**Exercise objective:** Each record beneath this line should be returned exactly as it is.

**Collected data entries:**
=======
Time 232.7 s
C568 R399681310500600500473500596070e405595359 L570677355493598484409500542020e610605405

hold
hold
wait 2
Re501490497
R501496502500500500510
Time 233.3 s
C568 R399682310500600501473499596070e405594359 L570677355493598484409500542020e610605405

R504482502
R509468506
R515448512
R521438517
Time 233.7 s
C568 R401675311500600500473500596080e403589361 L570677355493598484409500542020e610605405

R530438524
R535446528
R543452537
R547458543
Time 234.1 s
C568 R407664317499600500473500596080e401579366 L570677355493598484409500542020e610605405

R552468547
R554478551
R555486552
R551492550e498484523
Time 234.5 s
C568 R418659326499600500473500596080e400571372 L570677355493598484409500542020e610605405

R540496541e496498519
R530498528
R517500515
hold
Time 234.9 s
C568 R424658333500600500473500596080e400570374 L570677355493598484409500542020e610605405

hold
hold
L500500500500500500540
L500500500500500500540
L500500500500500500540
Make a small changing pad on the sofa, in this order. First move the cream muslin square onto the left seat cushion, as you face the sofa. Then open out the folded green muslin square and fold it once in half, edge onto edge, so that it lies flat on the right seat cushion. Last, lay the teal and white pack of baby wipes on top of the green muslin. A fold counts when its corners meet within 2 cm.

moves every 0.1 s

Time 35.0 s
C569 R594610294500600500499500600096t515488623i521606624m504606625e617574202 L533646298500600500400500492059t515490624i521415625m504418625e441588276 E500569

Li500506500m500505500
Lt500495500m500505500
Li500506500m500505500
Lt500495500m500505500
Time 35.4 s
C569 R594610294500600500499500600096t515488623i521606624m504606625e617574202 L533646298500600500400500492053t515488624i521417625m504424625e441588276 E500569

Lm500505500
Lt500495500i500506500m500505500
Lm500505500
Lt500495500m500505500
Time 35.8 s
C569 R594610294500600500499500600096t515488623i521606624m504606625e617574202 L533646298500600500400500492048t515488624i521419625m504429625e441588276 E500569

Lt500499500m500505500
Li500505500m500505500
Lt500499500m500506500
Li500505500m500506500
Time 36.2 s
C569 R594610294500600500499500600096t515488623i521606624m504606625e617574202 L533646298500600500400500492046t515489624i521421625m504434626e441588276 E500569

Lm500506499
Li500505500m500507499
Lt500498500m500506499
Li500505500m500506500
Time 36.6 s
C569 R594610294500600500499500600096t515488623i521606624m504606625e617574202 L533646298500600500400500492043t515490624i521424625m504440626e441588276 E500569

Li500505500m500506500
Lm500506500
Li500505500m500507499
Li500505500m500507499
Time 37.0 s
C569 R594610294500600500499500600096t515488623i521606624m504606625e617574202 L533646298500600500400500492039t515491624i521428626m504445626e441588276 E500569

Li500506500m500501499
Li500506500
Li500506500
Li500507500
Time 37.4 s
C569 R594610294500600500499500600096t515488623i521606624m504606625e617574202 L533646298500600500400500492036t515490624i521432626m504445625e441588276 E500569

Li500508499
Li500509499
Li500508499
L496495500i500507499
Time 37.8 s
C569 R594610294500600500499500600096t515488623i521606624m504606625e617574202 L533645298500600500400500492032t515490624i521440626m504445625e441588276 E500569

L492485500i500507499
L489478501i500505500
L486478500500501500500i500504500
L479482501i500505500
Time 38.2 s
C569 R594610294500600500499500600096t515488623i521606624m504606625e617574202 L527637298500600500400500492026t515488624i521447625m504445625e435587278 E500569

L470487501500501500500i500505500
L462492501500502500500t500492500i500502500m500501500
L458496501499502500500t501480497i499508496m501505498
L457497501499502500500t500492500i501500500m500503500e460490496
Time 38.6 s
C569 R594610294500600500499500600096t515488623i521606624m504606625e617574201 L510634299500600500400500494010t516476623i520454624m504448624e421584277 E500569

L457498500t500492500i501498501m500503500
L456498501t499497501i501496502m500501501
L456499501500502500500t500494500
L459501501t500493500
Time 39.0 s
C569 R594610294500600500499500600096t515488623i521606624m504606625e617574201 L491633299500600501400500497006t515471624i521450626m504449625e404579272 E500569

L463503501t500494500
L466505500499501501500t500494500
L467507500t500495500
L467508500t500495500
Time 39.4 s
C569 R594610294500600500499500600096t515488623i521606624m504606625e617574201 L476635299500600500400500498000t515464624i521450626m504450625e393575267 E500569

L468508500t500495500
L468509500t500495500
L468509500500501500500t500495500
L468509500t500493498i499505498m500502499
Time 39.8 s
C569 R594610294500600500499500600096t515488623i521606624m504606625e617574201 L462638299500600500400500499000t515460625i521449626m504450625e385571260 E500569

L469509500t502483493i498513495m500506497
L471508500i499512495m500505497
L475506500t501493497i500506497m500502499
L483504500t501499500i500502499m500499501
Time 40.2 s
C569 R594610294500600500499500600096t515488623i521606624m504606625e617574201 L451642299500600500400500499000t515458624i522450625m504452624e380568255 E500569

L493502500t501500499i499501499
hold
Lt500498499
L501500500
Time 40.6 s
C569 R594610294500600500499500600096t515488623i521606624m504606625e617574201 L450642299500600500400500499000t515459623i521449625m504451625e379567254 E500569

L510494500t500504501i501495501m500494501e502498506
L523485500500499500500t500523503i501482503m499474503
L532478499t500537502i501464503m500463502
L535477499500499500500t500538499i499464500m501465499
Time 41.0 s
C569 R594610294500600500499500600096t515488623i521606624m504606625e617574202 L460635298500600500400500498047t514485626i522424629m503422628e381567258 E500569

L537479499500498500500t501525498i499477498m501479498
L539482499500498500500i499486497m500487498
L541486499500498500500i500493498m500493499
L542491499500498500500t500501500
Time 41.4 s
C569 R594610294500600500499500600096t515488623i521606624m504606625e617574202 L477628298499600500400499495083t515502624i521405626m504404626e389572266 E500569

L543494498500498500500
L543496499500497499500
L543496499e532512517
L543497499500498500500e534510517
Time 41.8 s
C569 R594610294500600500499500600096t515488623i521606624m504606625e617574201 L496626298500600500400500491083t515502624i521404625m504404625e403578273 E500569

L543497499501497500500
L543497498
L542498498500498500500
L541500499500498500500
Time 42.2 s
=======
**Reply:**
Time 232.7 s
C568 R399681310500600500473500596070e405595359 L570677355493598484409500542020e610605405

hold
hold
wait 2
Re501490497
R501496502500500500510
Time 233.3 s
C568 R399682310500600501473499596070e405594359 L570677355493598484409500542020e610605405

R504482502
R509468506
R515448512
R521438517
Time 233.7 s
C568 R401675311500600500473500596080e403589361 L570677355493598484409500542020e610605405

R530438524
R535446528
R543452537
R547458543
Time 234.1 s
C568 R407664317499600500473500596080e401579366 L570677355493598484409500542020e610605405

R552468547
R554478551
R555486552
R551492550e498484523
Time 234.5 s
C568 R418659326499600500473500596080e400571372 L570677355493598484409500542020e610605405

R540496541e496498519
R530498528
R517500515
hold
Time 234.9 s
C568 R424658333500600500473500596080e400570374 L570677355493598484409500542020e610605405

hold
hold
L500500500500500500540
L500500500500500500540
L500500500500500500540
Make a small changing pad on the sofa, in this order. First move the cream muslin square onto the left seat cushion, as you face the sofa. Then open out the folded green muslin square and fold it once in half, edge onto edge, so that it lies flat on the right seat cushion. Last, lay the teal and white pack of baby wipes on top of the green muslin. A fold counts when its corners meet within 2 cm.

moves every 0.1 s

Time 35.0 s
C569 R594610294500600500499500600096t515488623i521606624m504606625e617574202 L533646298500600500400500492059t515490624i521415625m504418625e441588276 E500569

Li500506500m500505500
Lt500495500m500505500
Li500506500m500505500
Lt500495500m500505500
Time 35.4 s
C569 R594610294500600500499500600096t515488623i521606624m504606625e617574202 L533646298500600500400500492053t515488624i521417625m504424625e441588276 E500569

Lm500505500
Lt500495500i500506500m500505500
Lm500505500
Lt500495500m500505500
Time 35.8 s
C569 R594610294500600500499500600096t515488623i521606624m504606625e617574202 L533646298500600500400500492048t515488624i521419625m504429625e441588276 E500569

Lt500499500m500505500
Li500505500m500505500
Lt500499500m500506500
Li500505500m500506500
Time 36.2 s
C569 R594610294500600500499500600096t515488623i521606624m504606625e617574202 L533646298500600500400500492046t515489624i521421625m504434626e441588276 E500569

Lm500506499
Li500505500m500507499
Lt500498500m500506499
Li500505500m500506500
Time 36.6 s
C569 R594610294500600500499500600096t515488623i521606624m504606625e617574202 L533646298500600500400500492043t515490624i521424625m504440626e441588276 E500569

Li500505500m500506500
Lm500506500
Li500505500m500507499
Li500505500m500507499
Time 37.0 s
C569 R594610294500600500499500600096t515488623i521606624m504606625e617574202 L533646298500600500400500492039t515491624i521428626m504445626e441588276 E500569

Li500506500m500501499
Li500506500
Li500506500
Li500507500
Time 37.4 s
C569 R594610294500600500499500600096t515488623i521606624m504606625e617574202 L533646298500600500400500492036t515490624i521432626m504445625e441588276 E500569

Li500508499
Li500509499
Li500508499
L496495500i500507499
Time 37.8 s
C569 R594610294500600500499500600096t515488623i521606624m504606625e617574202 L533645298500600500400500492032t515490624i521440626m504445625e441588276 E500569

L492485500i500507499
L489478501i500505500
L486478500500501500500i500504500
L479482501i500505500
Time 38.2 s
C569 R594610294500600500499500600096t515488623i521606624m504606625e617574202 L527637298500600500400500492026t515488624i521447625m504445625e435587278 E500569

L470487501500501500500i500505500
L462492501500502500500t500492500i500502500m500501500
L458496501499502500500t501480497i499508496m501505498
L457497501499502500500t500492500i501500500m500503500e460490496
Time 38.6 s
C569 R594610294500600500499500600096t515488623i521606624m504606625e617574201 L510634299500600500400500494010t516476623i520454624m504448624e421584277 E500569

L457498500t500492500i501498501m500503500
L456498501t499497501i501496502m500501501
L456499501500502500500t500494500
L459501501t500493500
Time 39.0 s
C569 R594610294500600500499500600096t515488623i521606624m504606625e617574201 L491633299500600501400500497006t515471624i521450626m504449625e404579272 E500569

L463503501t500494500
L466505500499501501500t500494500
L467507500t500495500
L467508500t500495500
Time 39.4 s
C569 R594610294500600500499500600096t515488623i521606624m504606625e617574201 L476635299500600500400500498000t515464624i521450626m504450625e393575267 E500569

L468508500t500495500
L468509500t500495500
L468509500500501500500t500495500
L468509500t500493498i499505498m500502499
Time 39.8 s
C569 R594610294500600500499500600096t515488623i521606624m504606625e617574201 L462638299500600500400500499000t515460625i521449626m504450625e385571260 E500569

L469509500t502483493i498513495m500506497
L471508500i499512495m500505497
L475506500t501493497i500506497m500502499
L483504500t501499500i500502499m500499501
Time 40.2 s
C569 R594610294500600500499500600096t515488623i521606624m504606625e617574201 L451642299500600500400500499000t515458624i522450625m504452624e380568255 E500569

L493502500t501500499i499501499
hold
Lt500498499
L501500500
Time 40.6 s
C569 R594610294500600500499500600096t515488623i521606624m504606625e617574201 L450642299500600500400500499000t515459623i521449625m504451625e379567254 E500569

L510494500t500504501i501495501m500494501e502498506
L523485500500499500500t500523503i501482503m499474503
L532478499t500537502i501464503m500463502
L535477499500499500500t500538499i499464500m501465499
Time 41.0 s
C569 R594610294500600500499500600096t515488623i521606624m504606625e617574202 L460635298500600500400500498047t514485626i522424629m503422628e381567258 E500569

L537479499500498500500t501525498i499477498m501479498
L539482499500498500500i499486497m500487498
L541486499500498500500i500493498m500493499
L542491499500498500500t500501500
Time 41.4 s
C569 R594610294500600500499500600096t515488623i521606624m504606625e617574202 L477628298499600500400499495083t515502624i521405626m504404626e389572266 E500569

L543494498500498500500
L543496499500497499500
L543496499e532512517
L543497499500498500500e534510517
Time 41.8 s
C569 R594610294500600500499500600096t515488623i521606624m504606625e617574201 L496626298500600500400500491083t515502624i521404625m504404625e403578273 E500569

L543497499501497500500
L543497498
L542498498500498500500
L541500499500498500500
Time 42.2 s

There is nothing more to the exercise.